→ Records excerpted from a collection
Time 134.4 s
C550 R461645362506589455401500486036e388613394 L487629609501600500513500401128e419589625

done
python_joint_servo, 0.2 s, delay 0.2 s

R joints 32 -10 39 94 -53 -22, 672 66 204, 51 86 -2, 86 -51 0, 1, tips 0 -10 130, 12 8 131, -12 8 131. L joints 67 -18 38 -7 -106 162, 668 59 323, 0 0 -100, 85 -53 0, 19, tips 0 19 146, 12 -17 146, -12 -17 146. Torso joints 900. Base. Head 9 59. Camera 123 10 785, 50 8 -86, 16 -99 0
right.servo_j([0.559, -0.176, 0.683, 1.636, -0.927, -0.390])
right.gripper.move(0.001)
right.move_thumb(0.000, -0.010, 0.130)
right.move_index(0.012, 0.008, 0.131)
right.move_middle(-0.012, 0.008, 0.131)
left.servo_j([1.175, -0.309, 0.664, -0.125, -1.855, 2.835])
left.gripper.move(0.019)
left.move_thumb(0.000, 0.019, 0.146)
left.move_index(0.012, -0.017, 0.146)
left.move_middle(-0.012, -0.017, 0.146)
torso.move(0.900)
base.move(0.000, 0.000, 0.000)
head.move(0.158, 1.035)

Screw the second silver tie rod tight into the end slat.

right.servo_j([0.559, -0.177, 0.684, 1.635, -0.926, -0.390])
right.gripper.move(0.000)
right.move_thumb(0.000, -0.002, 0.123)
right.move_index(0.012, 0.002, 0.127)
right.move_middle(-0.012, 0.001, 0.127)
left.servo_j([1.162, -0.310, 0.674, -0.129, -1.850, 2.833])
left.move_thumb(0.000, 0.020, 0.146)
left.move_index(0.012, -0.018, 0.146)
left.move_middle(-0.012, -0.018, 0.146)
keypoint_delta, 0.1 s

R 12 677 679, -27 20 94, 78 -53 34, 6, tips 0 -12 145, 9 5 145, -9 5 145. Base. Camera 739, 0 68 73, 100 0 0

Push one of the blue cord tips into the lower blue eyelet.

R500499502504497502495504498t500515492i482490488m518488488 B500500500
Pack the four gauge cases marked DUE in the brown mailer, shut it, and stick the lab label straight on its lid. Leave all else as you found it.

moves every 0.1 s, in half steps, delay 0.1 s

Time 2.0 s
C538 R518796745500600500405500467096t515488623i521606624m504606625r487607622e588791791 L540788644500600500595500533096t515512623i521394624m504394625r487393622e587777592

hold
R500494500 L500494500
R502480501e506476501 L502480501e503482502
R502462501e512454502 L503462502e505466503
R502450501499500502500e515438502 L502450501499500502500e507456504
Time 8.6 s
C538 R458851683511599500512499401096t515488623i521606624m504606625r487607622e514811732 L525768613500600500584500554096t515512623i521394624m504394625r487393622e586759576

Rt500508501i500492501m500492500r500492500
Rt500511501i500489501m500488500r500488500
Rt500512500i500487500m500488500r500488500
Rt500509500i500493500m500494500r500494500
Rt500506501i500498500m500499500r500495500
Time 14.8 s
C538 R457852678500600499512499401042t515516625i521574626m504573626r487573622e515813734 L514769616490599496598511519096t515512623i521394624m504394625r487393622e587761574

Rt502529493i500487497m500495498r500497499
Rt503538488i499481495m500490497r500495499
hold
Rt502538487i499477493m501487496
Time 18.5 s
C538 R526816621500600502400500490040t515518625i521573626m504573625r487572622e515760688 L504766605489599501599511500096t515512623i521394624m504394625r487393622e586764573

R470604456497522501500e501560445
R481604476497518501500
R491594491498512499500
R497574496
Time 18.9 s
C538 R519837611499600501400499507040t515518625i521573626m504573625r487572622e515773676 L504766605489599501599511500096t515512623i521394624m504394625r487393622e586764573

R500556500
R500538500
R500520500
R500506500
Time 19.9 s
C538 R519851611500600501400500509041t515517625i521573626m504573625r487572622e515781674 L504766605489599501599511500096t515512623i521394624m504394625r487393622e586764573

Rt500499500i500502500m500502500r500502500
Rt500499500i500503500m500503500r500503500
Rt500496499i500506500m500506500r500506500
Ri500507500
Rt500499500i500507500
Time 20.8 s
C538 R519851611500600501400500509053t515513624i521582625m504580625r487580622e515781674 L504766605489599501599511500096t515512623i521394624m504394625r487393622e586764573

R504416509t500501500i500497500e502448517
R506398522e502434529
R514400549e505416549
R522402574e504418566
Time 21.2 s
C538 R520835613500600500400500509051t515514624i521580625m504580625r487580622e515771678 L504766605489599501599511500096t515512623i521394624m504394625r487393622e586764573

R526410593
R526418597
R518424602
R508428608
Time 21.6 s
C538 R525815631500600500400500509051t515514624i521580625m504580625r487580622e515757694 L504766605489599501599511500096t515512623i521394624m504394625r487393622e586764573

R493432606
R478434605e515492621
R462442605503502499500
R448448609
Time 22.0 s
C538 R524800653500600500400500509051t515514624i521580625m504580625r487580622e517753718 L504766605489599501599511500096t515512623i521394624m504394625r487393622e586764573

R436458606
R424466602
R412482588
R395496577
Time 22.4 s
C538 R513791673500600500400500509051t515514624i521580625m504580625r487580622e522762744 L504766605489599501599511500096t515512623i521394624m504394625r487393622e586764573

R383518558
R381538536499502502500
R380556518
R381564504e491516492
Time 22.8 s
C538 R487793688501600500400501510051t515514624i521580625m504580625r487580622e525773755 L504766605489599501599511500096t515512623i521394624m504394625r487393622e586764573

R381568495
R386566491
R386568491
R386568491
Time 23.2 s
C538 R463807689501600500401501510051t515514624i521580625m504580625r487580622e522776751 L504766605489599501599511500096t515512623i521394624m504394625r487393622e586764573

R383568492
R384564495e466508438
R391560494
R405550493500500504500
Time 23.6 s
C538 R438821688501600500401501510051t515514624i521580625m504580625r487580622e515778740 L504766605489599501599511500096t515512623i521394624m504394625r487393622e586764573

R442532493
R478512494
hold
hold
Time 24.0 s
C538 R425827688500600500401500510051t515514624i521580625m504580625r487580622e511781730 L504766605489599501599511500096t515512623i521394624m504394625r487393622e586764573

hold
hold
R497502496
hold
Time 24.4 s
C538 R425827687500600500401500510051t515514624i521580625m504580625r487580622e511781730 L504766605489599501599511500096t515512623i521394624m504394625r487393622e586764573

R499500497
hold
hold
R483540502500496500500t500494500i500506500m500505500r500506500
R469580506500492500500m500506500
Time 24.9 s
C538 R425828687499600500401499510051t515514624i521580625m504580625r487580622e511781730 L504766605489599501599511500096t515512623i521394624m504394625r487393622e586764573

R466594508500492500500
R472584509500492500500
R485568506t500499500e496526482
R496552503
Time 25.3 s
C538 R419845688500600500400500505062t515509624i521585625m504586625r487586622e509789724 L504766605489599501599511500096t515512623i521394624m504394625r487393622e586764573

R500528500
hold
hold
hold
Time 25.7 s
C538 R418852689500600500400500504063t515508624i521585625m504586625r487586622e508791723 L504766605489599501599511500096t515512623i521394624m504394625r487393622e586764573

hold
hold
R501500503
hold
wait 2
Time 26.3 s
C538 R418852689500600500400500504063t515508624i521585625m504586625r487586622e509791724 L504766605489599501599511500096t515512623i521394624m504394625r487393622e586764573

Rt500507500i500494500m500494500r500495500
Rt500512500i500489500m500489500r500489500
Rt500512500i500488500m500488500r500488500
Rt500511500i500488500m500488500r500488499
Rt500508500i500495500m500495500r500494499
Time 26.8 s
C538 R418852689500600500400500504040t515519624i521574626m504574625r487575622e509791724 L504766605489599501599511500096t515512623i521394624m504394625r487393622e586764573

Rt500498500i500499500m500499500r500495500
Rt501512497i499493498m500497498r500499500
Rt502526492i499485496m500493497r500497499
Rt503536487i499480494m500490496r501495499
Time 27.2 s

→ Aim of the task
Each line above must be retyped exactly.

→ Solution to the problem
Time 134.4 s
C550 R461645362506589455401500486036e388613394 L487629609501600500513500401128e419589625

done
python_joint_servo, 0.2 s, delay 0.2 s

R joints 32 -10 39 94 -53 -22, 672 66 204, 51 86 -2, 86 -51 0, 1, tips 0 -10 130, 12 8 131, -12 8 131. L joints 67 -18 38 -7 -106 162, 668 59 323, 0 0 -100, 85 -53 0, 19, tips 0 19 146, 12 -17 146, -12 -17 146. Torso joints 900. Base. Head 9 59. Camera 123 10 785, 50 8 -86, 16 -99 0
right.servo_j([0.559, -0.176, 0.683, 1.636, -0.927, -0.390])
right.gripper.move(0.001)
right.move_thumb(0.000, -0.010, 0.130)
right.move_index(0.012, 0.008, 0.131)
right.move_middle(-0.012, 0.008, 0.131)
left.servo_j([1.175, -0.309, 0.664, -0.125, -1.855, 2.835])
left.gripper.move(0.019)
left.move_thumb(0.000, 0.019, 0.146)
left.move_index(0.012, -0.017, 0.146)
left.move_middle(-0.012, -0.017, 0.146)
torso.move(0.900)
base.move(0.000, 0.000, 0.000)
head.move(0.158, 1.035)

Screw the second silver tie rod tight into the end slat.

right.servo_j([0.559, -0.177, 0.684, 1.635, -0.926, -0.390])
right.gripper.move(0.000)
right.move_thumb(0.000, -0.002, 0.123)
right.move_index(0.012, 0.002, 0.127)
right.move_middle(-0.012, 0.001, 0.127)
left.servo_j([1.162, -0.310, 0.674, -0.129, -1.850, 2.833])
left.move_thumb(0.000, 0.020, 0.146)
left.move_index(0.012, -0.018, 0.146)
left.move_middle(-0.012, -0.018, 0.146)
keypoint_delta, 0.1 s

R 12 677 679, -27 20 94, 78 -53 34, 6, tips 0 -12 145, 9 5 145, -9 5 145. Base. Camera 739, 0 68 73, 100 0 0

Push one of the blue cord tips into the lower blue eyelet.

R500499502504497502495504498t500515492i482490488m518488488 B500500500
Pack the four gauge cases marked DUE in the brown mailer, shut it, and stick the lab label straight on its lid. Leave all else as you found it.

moves every 0.1 s, in half steps, delay 0.1 s

Time 2.0 s
C538 R518796745500600500405500467096t515488623i521606624m504606625r487607622e588791791 L540788644500600500595500533096t515512623i521394624m504394625r487393622e587777592

hold
R500494500 L500494500
R502480501e506476501 L502480501e503482502
R502462501e512454502 L503462502e505466503
R502450501499500502500e515438502 L502450501499500502500e507456504
Time 8.6 s
C538 R458851683511599500512499401096t515488623i521606624m504606625r487607622e514811732 L525768613500600500584500554096t515512623i521394624m504394625r487393622e586759576

Rt500508501i500492501m500492500r500492500
Rt500511501i500489501m500488500r500488500
Rt500512500i500487500m500488500r500488500
Rt500509500i500493500m500494500r500494500
Rt500506501i500498500m500499500r500495500
Time 14.8 s
C538 R457852678500600499512499401042t515516625i521574626m504573626r487573622e515813734 L514769616490599496598511519096t515512623i521394624m504394625r487393622e587761574

Rt502529493i500487497m500495498r500497499
Rt503538488i499481495m500490497r500495499
hold
Rt502538487i499477493m501487496
Time 18.5 s
C538 R526816621500600502400500490040t515518625i521573626m504573625r487572622e515760688 L504766605489599501599511500096t515512623i521394624m504394625r487393622e586764573

R470604456497522501500e501560445
R481604476497518501500
R491594491498512499500
R497574496
Time 18.9 s
C538 R519837611499600501400499507040t515518625i521573626m504573625r487572622e515773676 L504766605489599501599511500096t515512623i521394624m504394625r487393622e586764573

R500556500
R500538500
R500520500
R500506500
Time 19.9 s
C538 R519851611500600501400500509041t515517625i521573626m504573625r487572622e515781674 L504766605489599501599511500096t515512623i521394624m504394625r487393622e586764573

Rt500499500i500502500m500502500r500502500
Rt500499500i500503500m500503500r500503500
Rt500496499i500506500m500506500r500506500
Ri500507500
Rt500499500i500507500
Time 20.8 s
C538 R519851611500600501400500509053t515513624i521582625m504580625r487580622e515781674 L504766605489599501599511500096t515512623i521394624m504394625r487393622e586764573

R504416509t500501500i500497500e502448517
R506398522e502434529
R514400549e505416549
R522402574e504418566
Time 21.2 s
C538 R520835613500600500400500509051t515514624i521580625m504580625r487580622e515771678 L504766605489599501599511500096t515512623i521394624m504394625r487393622e586764573

R526410593
R526418597
R518424602
R508428608
Time 21.6 s
C538 R525815631500600500400500509051t515514624i521580625m504580625r487580622e515757694 L504766605489599501599511500096t515512623i521394624m504394625r487393622e586764573

R493432606
R478434605e515492621
R462442605503502499500
R448448609
Time 22.0 s
C538 R524800653500600500400500509051t515514624i521580625m504580625r487580622e517753718 L504766605489599501599511500096t515512623i521394624m504394625r487393622e586764573

R436458606
R424466602
R412482588
R395496577
Time 22.4 s
C538 R513791673500600500400500509051t515514624i521580625m504580625r487580622e522762744 L504766605489599501599511500096t515512623i521394624m504394625r487393622e586764573

R383518558
R381538536499502502500
R380556518
R381564504e491516492
Time 22.8 s
C538 R487793688501600500400501510051t515514624i521580625m504580625r487580622e525773755 L504766605489599501599511500096t515512623i521394624m504394625r487393622e586764573

R381568495
R386566491
R386568491
R386568491
Time 23.2 s
C538 R463807689501600500401501510051t515514624i521580625m504580625r487580622e522776751 L504766605489599501599511500096t515512623i521394624m504394625r487393622e586764573

R383568492
R384564495e466508438
R391560494
R405550493500500504500
Time 23.6 s
C538 R438821688501600500401501510051t515514624i521580625m504580625r487580622e515778740 L504766605489599501599511500096t515512623i521394624m504394625r487393622e586764573

R442532493
R478512494
hold
hold
Time 24.0 s
C538 R425827688500600500401500510051t515514624i521580625m504580625r487580622e511781730 L504766605489599501599511500096t515512623i521394624m504394625r487393622e586764573

hold
hold
R497502496
hold
Time 24.4 s
C538 R425827687500600500401500510051t515514624i521580625m504580625r487580622e511781730 L504766605489599501599511500096t515512623i521394624m504394625r487393622e586764573

R499500497
hold
hold
R483540502500496500500t500494500i500506500m500505500r500506500
R469580506500492500500m500506500
Time 24.9 s
C538 R425828687499600500401499510051t515514624i521580625m504580625r487580622e511781730 L504766605489599501599511500096t515512623i521394624m504394625r487393622e586764573

R466594508500492500500
R472584509500492500500
R485568506t500499500e496526482
R496552503
Time 25.3 s
C538 R419845688500600500400500505062t515509624i521585625m504586625r487586622e509789724 L504766605489599501599511500096t515512623i521394624m504394625r487393622e586764573

R500528500
hold
hold
hold
Time 25.7 s
C538 R418852689500600500400500504063t515508624i521585625m504586625r487586622e508791723 L504766605489599501599511500096t515512623i521394624m504394625r487393622e586764573

hold
hold
R501500503
hold
wait 2
Time 26.3 s
C538 R418852689500600500400500504063t515508624i521585625m504586625r487586622e509791724 L504766605489599501599511500096t515512623i521394624m504394625r487393622e586764573

Rt500507500i500494500m500494500r500495500
Rt500512500i500489500m500489500r500489500
Rt500512500i500488500m500488500r500488500
Rt500511500i500488500m500488500r500488499
Rt500508500i500495500m500495500r500494499
Time 26.8 s
C538 R418852689500600500400500504040t515519624i521574626m504574625r487575622e509791724 L504766605489599501599511500096t515512623i521394624m504394625r487393622e586764573

Rt500498500i500499500m500499500r500495500
Rt501512497i499493498m500497498r500499500
Rt502526492i499485496m500493497r500497499
Rt503536487i499480494m500490496r501495499
Time 27.2 s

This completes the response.